I am attempting to setup a new graph database to contain records of products and their relationship on each other's versioned components. For each product it can have many components, and each component is made up of multiple versions. Each version can be dependent on none or many versions of any other components. I want to be able to query this database to pick any version of a component and determine what other versioned components it is depended on, or what depends on it.
The data structure I have attempted in my examples is not defined yet, so if a completely different structure is more suitable I'm open to changing it. I originally considered setting the DEPENDS_ON
relationship directly between members. However, as new members will be added over time if a new member is added and falls within the version_min and version_max range of an existing records dependancy range, I would then need to go back and identify all affected records and update all of them, which doesn't feel like it would scale over time. This is what lead to the idea of having a member being dependent on a component, with the version limits defined in the relationship parameters.
I have put together a very simple example of 3 products (sample data at the end), with a single type of component and 1 version of each in all cases except one. I've then added only two dependencies into this example, 'a' depends on a range of 'b' versions, and one of the 'b' versions depends on a version of 'c'.
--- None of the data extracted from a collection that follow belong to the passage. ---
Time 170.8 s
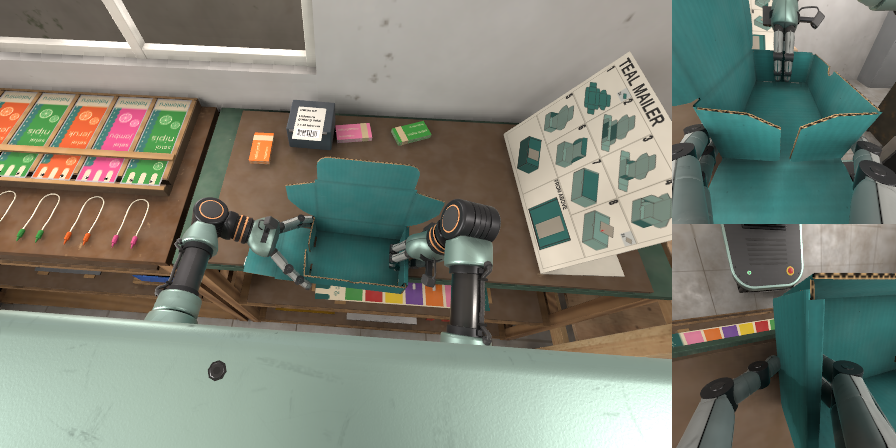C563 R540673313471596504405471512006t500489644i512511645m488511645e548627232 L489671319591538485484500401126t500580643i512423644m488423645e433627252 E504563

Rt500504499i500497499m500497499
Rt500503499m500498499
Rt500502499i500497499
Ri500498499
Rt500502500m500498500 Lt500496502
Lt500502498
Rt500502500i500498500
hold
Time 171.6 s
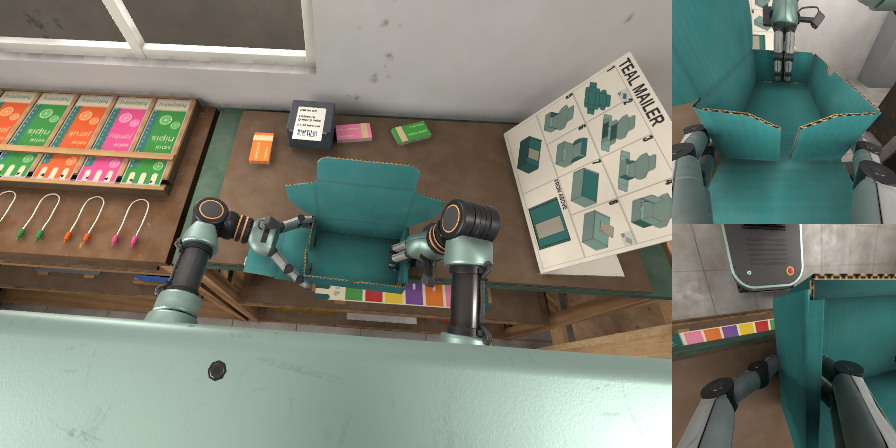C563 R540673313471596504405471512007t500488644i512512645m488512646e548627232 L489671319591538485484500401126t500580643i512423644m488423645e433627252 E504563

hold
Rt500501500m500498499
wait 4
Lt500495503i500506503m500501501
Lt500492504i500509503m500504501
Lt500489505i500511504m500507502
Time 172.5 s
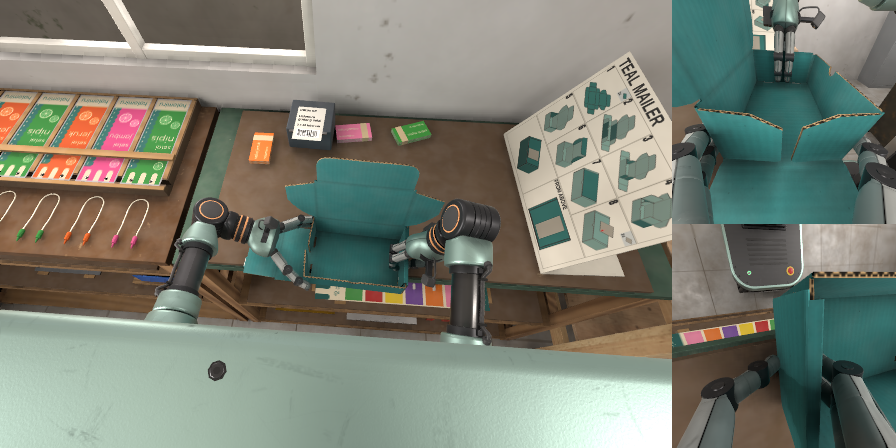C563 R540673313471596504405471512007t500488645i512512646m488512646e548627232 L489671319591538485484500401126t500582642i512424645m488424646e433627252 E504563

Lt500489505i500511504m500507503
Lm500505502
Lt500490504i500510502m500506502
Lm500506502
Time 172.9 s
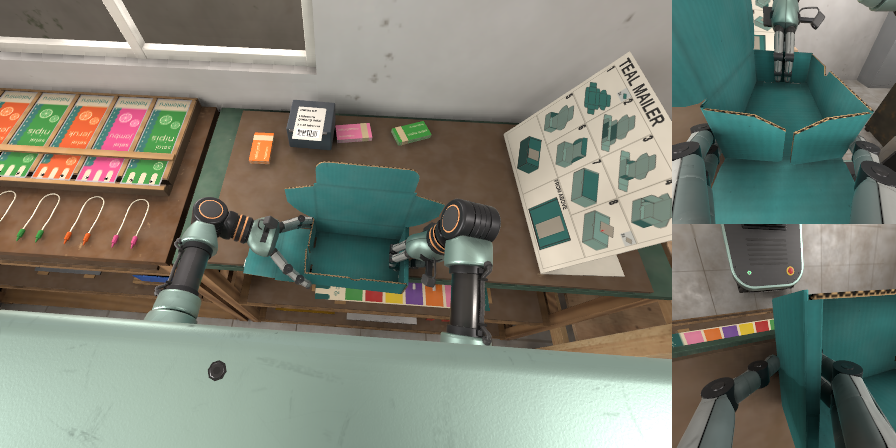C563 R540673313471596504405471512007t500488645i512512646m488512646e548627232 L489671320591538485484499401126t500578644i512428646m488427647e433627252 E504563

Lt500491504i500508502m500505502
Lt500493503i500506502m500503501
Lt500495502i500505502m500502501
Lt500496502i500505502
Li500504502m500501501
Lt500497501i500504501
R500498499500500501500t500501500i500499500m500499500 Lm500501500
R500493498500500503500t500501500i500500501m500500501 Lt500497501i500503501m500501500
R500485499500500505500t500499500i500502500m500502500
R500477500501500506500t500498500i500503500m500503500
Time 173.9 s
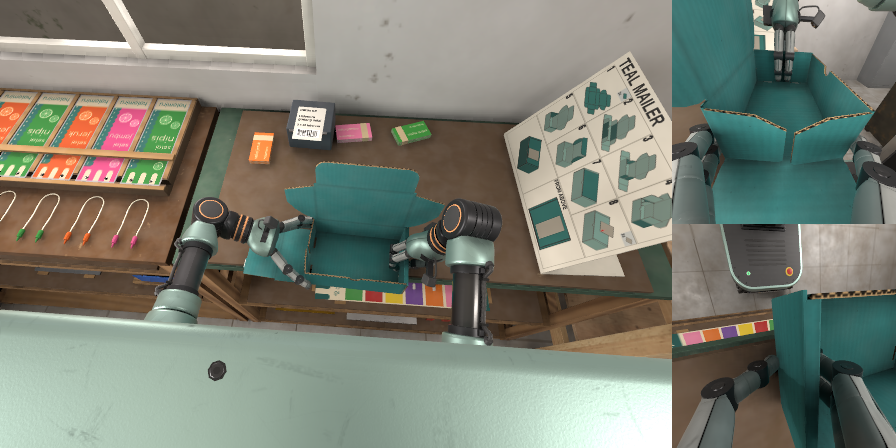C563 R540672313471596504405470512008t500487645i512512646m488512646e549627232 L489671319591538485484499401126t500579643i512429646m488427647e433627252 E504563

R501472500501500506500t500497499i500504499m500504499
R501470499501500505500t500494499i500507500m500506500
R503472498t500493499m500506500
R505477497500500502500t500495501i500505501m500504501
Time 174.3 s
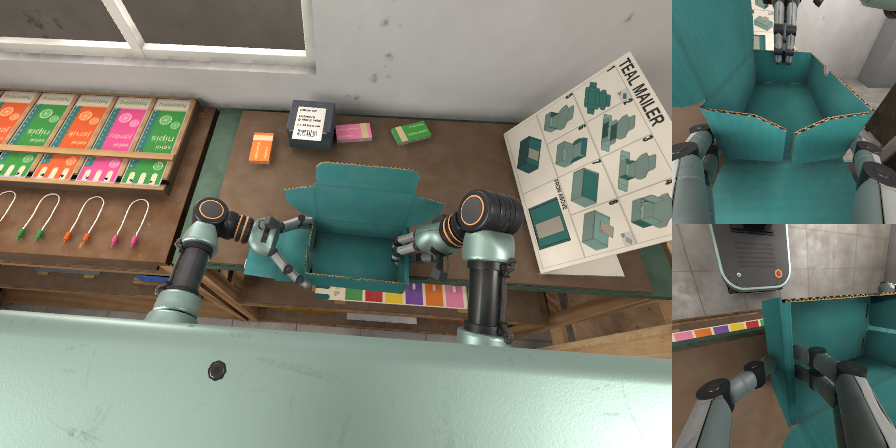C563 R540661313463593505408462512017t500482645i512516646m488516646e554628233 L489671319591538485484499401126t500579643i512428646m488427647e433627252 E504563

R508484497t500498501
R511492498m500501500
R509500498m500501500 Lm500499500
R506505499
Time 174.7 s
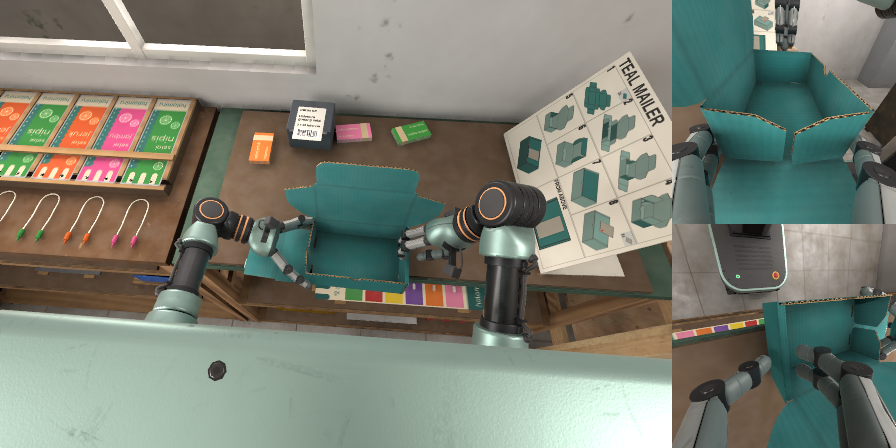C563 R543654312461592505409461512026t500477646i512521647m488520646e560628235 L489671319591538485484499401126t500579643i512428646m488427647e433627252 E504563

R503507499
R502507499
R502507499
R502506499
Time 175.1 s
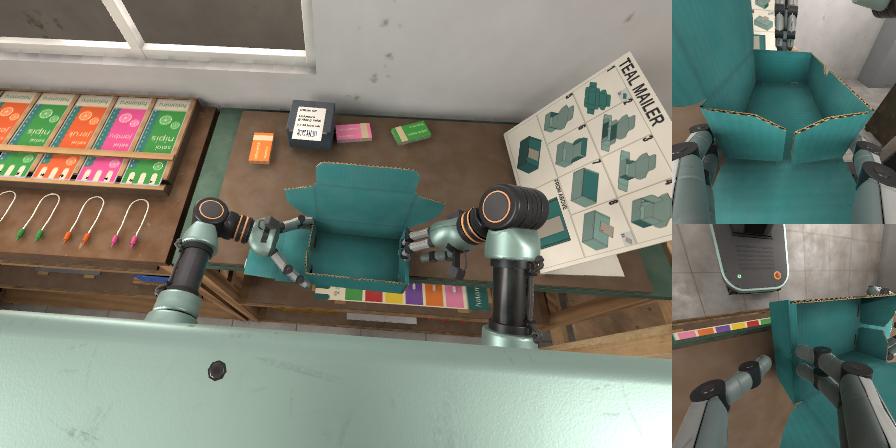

I would like to be able to perform a query to say "give me all downstream members which member prod_a_comp_1_v_1
depends on". Similarly I would like to do this in reverse too, which I imagine is achieved by just reversing some of the relationship parameters.
So far I've achieved this for a single hop (list b versions which a depends on), shown here:
MATCH
p=(a:member{name:'prod_a_comp_1_v_1'})-[d:DEPENDS_ON]->(c:component)<-[v:VERSION_OF]-(b:member) WHERE b.version >= d.version_min AND b.version <= d.version_max
RETURN p
But I don't know how to get it to recursively perform this query on the results of this first match. I investigated variable length/depths, but because there is a conditional parameter in the relationship in the variable depth (DEPENDS_ON), I could not get this to work.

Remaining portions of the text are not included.